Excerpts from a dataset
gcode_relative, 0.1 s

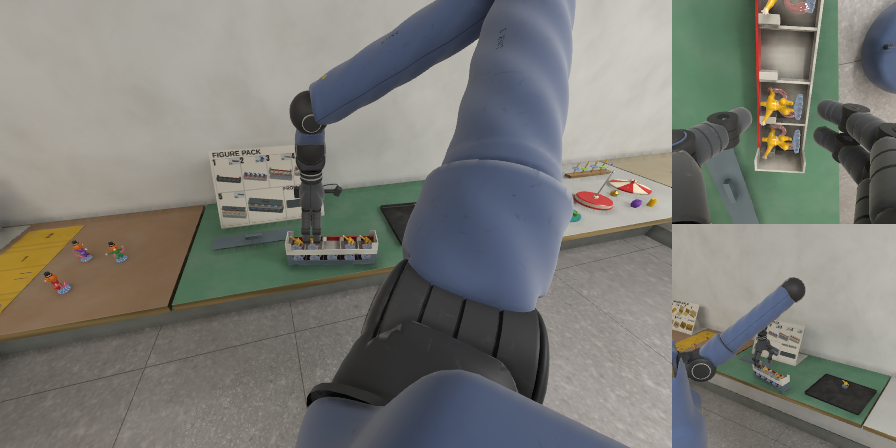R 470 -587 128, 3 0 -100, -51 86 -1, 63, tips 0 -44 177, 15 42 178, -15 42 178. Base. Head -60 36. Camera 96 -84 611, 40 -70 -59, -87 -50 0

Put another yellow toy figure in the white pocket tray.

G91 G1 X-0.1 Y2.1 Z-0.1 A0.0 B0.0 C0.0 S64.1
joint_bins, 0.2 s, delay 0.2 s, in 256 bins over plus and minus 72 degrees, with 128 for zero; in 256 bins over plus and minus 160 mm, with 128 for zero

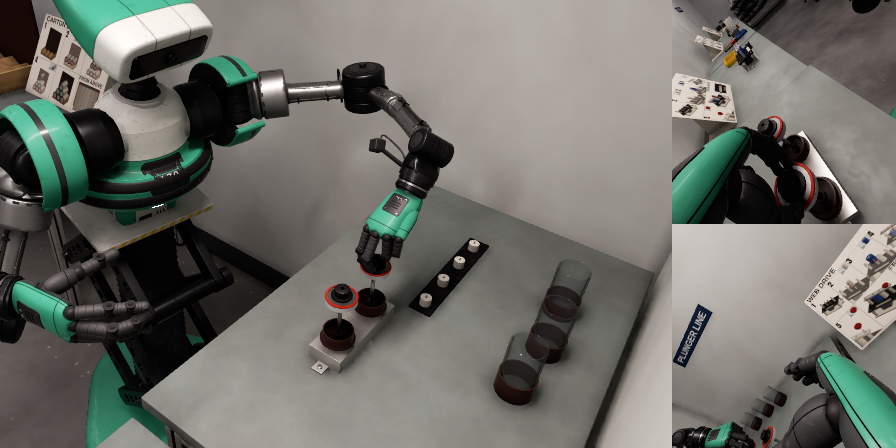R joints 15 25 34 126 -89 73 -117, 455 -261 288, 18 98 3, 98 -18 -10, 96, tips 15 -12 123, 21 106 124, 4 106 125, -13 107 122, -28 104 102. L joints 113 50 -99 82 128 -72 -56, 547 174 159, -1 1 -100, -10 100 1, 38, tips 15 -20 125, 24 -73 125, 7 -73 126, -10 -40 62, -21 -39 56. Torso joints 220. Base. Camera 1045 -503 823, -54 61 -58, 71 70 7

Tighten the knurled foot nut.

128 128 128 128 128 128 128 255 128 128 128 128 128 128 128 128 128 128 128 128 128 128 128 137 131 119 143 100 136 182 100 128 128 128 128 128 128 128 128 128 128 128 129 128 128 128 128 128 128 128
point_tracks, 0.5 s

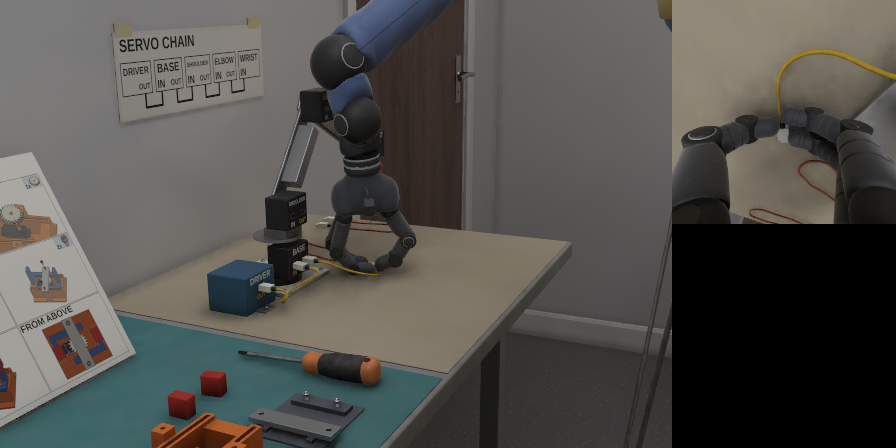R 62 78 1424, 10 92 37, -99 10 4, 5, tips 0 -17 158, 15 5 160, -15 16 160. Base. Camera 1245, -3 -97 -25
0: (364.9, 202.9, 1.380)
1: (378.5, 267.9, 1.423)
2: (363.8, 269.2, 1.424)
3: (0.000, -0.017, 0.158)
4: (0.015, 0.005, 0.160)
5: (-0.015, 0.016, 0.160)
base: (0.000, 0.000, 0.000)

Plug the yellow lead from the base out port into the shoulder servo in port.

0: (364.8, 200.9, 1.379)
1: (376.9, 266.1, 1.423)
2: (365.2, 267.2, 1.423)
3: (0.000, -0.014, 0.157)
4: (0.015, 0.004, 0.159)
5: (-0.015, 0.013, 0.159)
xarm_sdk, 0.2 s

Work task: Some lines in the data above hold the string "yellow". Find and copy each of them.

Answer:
Put another yellow toy figure in the white pocket tray.
Plug the yellow lead from the base out port into the shoulder servo in port.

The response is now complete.